Bangladesh: Violently political
And in Bangladesh, if it is an election year, can bloodshed be far behind? Other countries have violent insurgencies and movements, but Bangladesh’s mainstream politics are without doubt the most violent in our region. With elections scheduled for 1 October, the two main parties, the Bangladesh Nationalist Party and the Awami League, have stepped up their attacks on each other. The most perturbing news of the last year has been the murky agenda of whoever has been organising the massive blasts that have resulted in many deaths in Ramna Maidan, Kotalipara and other venues. The hope is that these are extremist and fanatical elements (religious or political) rather than groups linked to the main parties, which would truly spell disaster. The two prima donnas, Sheikh Hasina and Khaleda Zia are contesting in four and five seats respectively, displaying an abject lack of confidence in themselves and their party institutions. The future, however, if it is to be discovered can be located in Bangladesh’s succesful experiment with neutral caretaker governments. This time, too, it is likely that the caretaker government of Justice Latifur Rehman will be able to deliver a credibly elected government. While election observer teams sometimes have questionable value, it is a fact that Begum Zia restrained from rejecting the results of the last election in 1996 because of the presence of South Asian (led by Neelan Tiruchelvam) and Western election observers.
This time, Jimmy Carter will be there together with others to ensure that this election too will deliver a credible government which can serve a full term. May the best woman win!
Pakistan: General elections?
For all the long-term ramifications of military rule, Pakistan presents a more optimistic picture, strictly relative to what is happening in the neighbourhood countries. Perhaps because the country is run by a general, it does seem to have more ‘direction’ compared to the freewheeling anarchy elsewhere, though Pervez Musharraf’s critics are vehement (see Mushahid Hussain Syed’s “General Musharraf’s Roadmap: A khaki constitution?”, p. 26). With the legitimacy and national credibility gained at the Agra summit, the general returned to Islamabad having gained in stature—not a little because of the smart talking he did before India’s seniormost editors, aired inadvertently by an Indian satellite channel. Musharraf has shown an ability not to get hogged down in rhetoric, except in the case of Kashmir. In his Independence Day address on 14 August, he etched a “roadmap” for his country where he pledged general elections in October next year. While the nature of these elections are as yet unclear, at least the general is locked now to the date. Meanwhile he has deftly begun to take on the radical mullahs, cracking down on sonic religious outfits that espouse violent action. if there is a secret channel between New Delhi and Islamabad right now, and we are sure there is, Vajpayee is sure to have indicated satisfaction on this score.

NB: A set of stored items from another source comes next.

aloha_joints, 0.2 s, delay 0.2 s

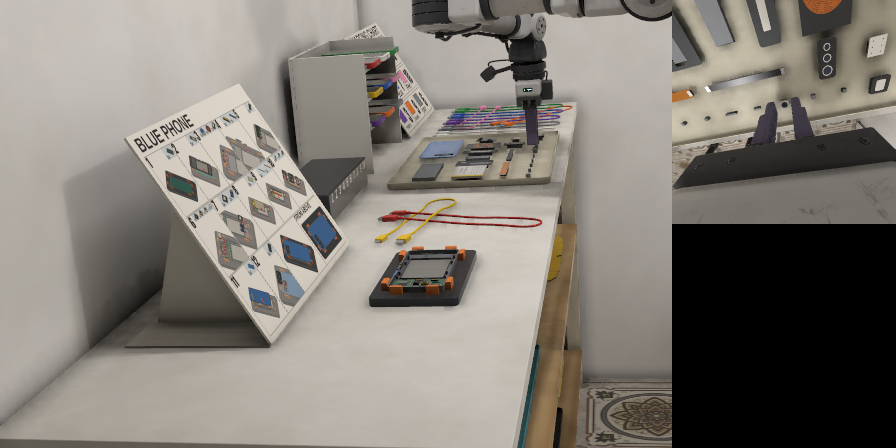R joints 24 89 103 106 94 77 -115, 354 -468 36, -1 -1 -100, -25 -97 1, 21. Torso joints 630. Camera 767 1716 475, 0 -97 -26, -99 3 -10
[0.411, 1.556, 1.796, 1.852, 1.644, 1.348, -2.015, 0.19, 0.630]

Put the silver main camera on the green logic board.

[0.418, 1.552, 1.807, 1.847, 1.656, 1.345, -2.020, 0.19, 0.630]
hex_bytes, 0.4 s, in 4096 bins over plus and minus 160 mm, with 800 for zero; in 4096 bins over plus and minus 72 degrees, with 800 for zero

Alternative power centres are being created by the military regime with the nonparty local bodies now in place. On the face of it, Musharraf’s appears to be the most polished form of politics that Pakistan has seen in a long while and one can do without doubting his sincerity. But since the combination of politician-general rarely works, it is clear that he will have to set an agenda when he releases the polity once again to the parties, come October next. The question then will be whether he will trade in his epaulets for the poltician’s kurta, and start a party of his own?
The Subcontinent of India
India, as befits any pretender to regional domination, has to handle a host of problems that are seemingly intractable. Itself a subcontinent on its own right, India’s politics is divided by region, with Kashmir and the Northeast as the publicised and unpublicised flashpoints respectively. Despite the hiccups all over the Indian map, however, the India of a billion plus continues to prosper in disparate and quiet corners. The states that one hears about the least are where things are on the mend, or a-building. Take your pick—Andhra, Haryana, Karnataka, and even West Bengal!

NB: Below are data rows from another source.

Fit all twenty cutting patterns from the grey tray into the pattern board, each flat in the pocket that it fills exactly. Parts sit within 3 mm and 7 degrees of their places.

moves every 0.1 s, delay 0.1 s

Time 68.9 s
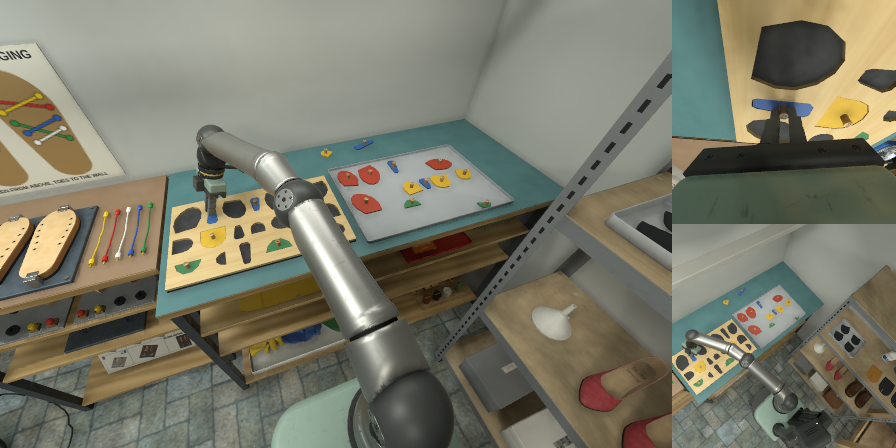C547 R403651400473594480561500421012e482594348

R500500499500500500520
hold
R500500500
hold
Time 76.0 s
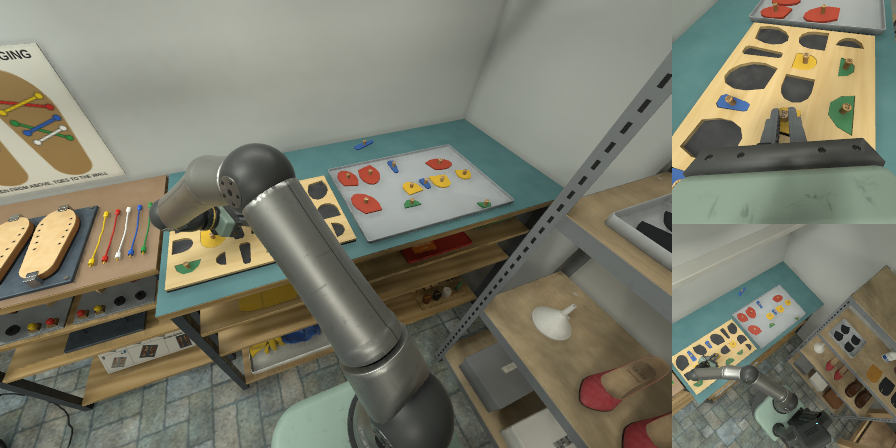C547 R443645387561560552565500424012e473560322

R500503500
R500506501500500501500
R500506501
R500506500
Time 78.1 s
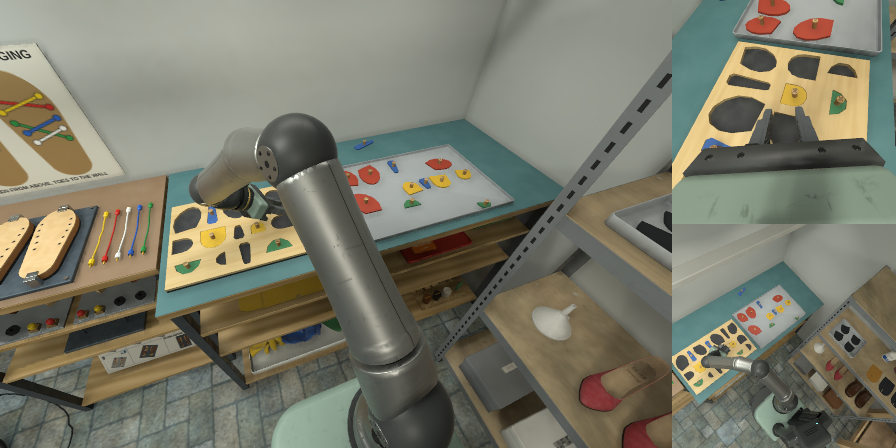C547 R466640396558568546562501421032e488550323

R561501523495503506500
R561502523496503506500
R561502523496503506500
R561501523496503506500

The Northeast is a “problem region” that Delhi cannot let fester for much longer. The latest drama unfolded following the agreement in Bangkok on 14 June this year, between New Delhi and the Naga militant group, the National Socialist Council of Nagalim (Isak-Muivah). Under this agreement the four-year-old ceasefire has been extended by one more year and several thousand square kilometres. This provoked disquiet in Assam, Arunachal Pradesh and most importantly Manipur, which saw the agreement as the beginning of New Delhi’s recognition of the concept of Nagalim or Greater Nagaland, which has been a longstanding NSCN demand. Manipur saw the strongest protest because it has four Nagadominated districts—Senapati, Tamenglong, Ukhrul and Chandel. The final word on the pact is yet to be heard, although Home Minister L.K. Advani made an unilateral announcement that the ceasefire would be withdrawn from the states other than Nagaland (see Ram Narayan Kumar’s “Nagaland: Lessons of the Past”, p. 30). In the face of this, the Nagas themselves have shown welcome restraint. The reaction of the neighbouring states shows not only the Indian government, but also the Nagas themselves, how enormously complicated a matter it is, this demand for statehood, autonomy or whatever, when the demography on the ground is even slightly murky. The sudden explosion in Manipur will hopefully force the insurgents all over the Northeast to look at their own demands and try and gauge how far they are feasible on the ground.

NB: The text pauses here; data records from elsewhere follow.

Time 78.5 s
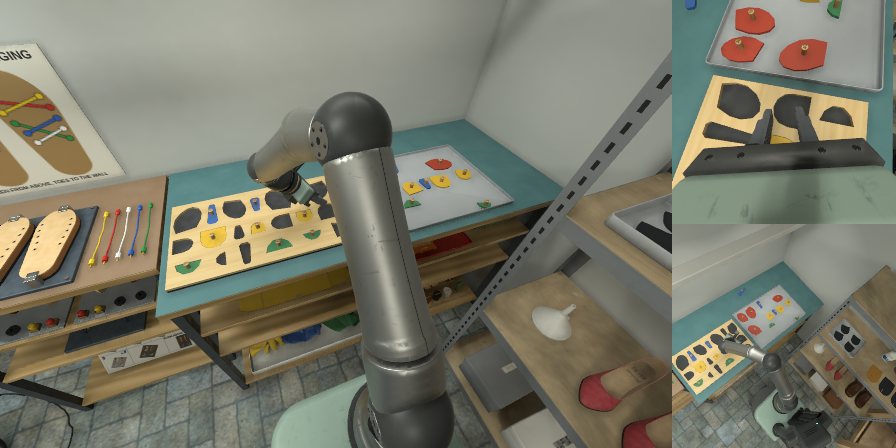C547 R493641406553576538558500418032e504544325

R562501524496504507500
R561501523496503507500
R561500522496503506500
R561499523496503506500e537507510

The Agra Summit helped heap unprecedented attention on Kashmir, which has not benefited, and continues to burn. The chances of a political settlement seem slim, and the militants from across the border are if anything more inclined to violence as the Indian government recently gave more powers to the security forces in the state under the Armed Forces (Jammu and Kashmir) Special Powers Act (1990). This security blanket now also includes Jammu, and the Act could see an escalation in human rights violations by the state in this most continously troubled corner of South Asia since 1947.
A related matter, fast on the heels of this J&K announcement, Home Minister Advani made a public statement regarding amnesty to the police, paramilitary and army men accused of violations of human rights. The minister also talked of bringing in an antiterrorist law on the lines of the lapsed Terrorists and Disruptive Activities Act (TADA). This string of decisions will, to say the least, further alienate the Kashmiris from the Indian state, while also having ramifications elsewhere. The Bw-led NDA combine is turning back the clock in quintessentially short-term measures which do not tackle underlying issues of identity and state violence.
The southern state of Tamil Nadu, recently witness to a form of comical politics on the basis of which the retributive and whimsical Jayalalithaa is back at its helm, is seeing a dance of state vis-a-vis centre which is the other larger trend worth watching in the India that does not face insurgencies. Days after assuming power, Jayalalithaa locked up former chief minister Karunanidhi, in the city jail. Karunanidhi’s party is one of the partners at the centre, and as we go to press, the chief minister is spoiling for a fight with the centre to rally forces around her and divert attention from the pending criminal charges against her. There are current and potential centre-state problems all over, which tend to get the short-shrift in the fire-fighting that characterises Indian politics.
In the elections to several state legislatures a few months ago, the BJP and its allies received a severe drubbing. Fault-lines have already appeared within the alliance, and party managers are more preoccupied with saving the government than getting it to perform. Considering that it required a threat of resignation by the prime minister to get one of its allies to toe the line, it remains a matter of conjecture as to how long the government survives the burden of its internal contradictions and tensions. The autumn season should be an interesting time for Indian politics.